Ich erlebe andere im
Kontakt mit mir oft so, dass sich diese mir gegenüber so verhalten,
dass......................................................................................................................................
Andere sagen, dass
sie mein Verhalten häufig so erleben,
dass........................................
.............................................................................................................................................
Andere erleben sich
selbst häufig so im Kontakt mit mir,
dass............................................
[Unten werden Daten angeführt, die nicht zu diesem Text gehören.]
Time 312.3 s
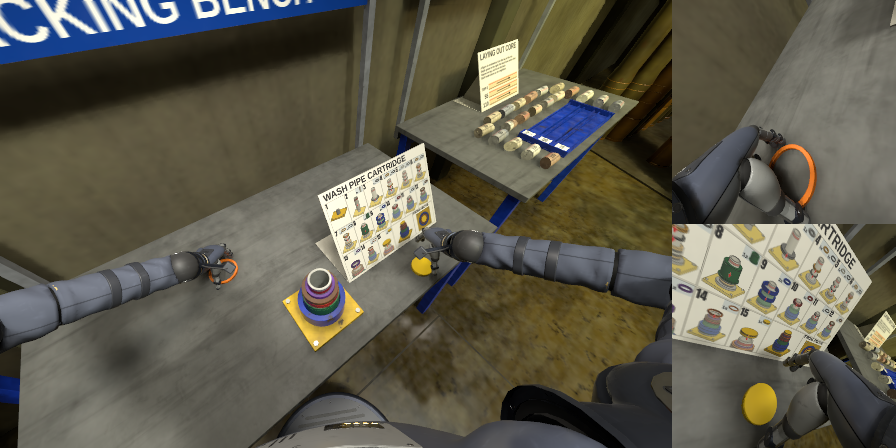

.............................................................................................................................................
Setzen Sie
diese unterschiedlichen Erlebnisweisen zu einem Gesamtbild zusammen, das
mögliche Konflikte verdeutlicht.
.............................................................................................................................................
.............................................................................................................................................
.............................................................................................................................................
.............................................................................................................................................
Beispiel: Ich erlebe
mich in einer versorgenden, helfenden Haltung, die mich überfordert. Ich
beschuldige andere wegen ihrer Ansprüche und ihrer Ignoranz. Offenbar
merke ich nicht, dass ich dabei andere bestimme. Diese ziehen sich zurück,
was bei mir zu vermehrtem Anklammern führt.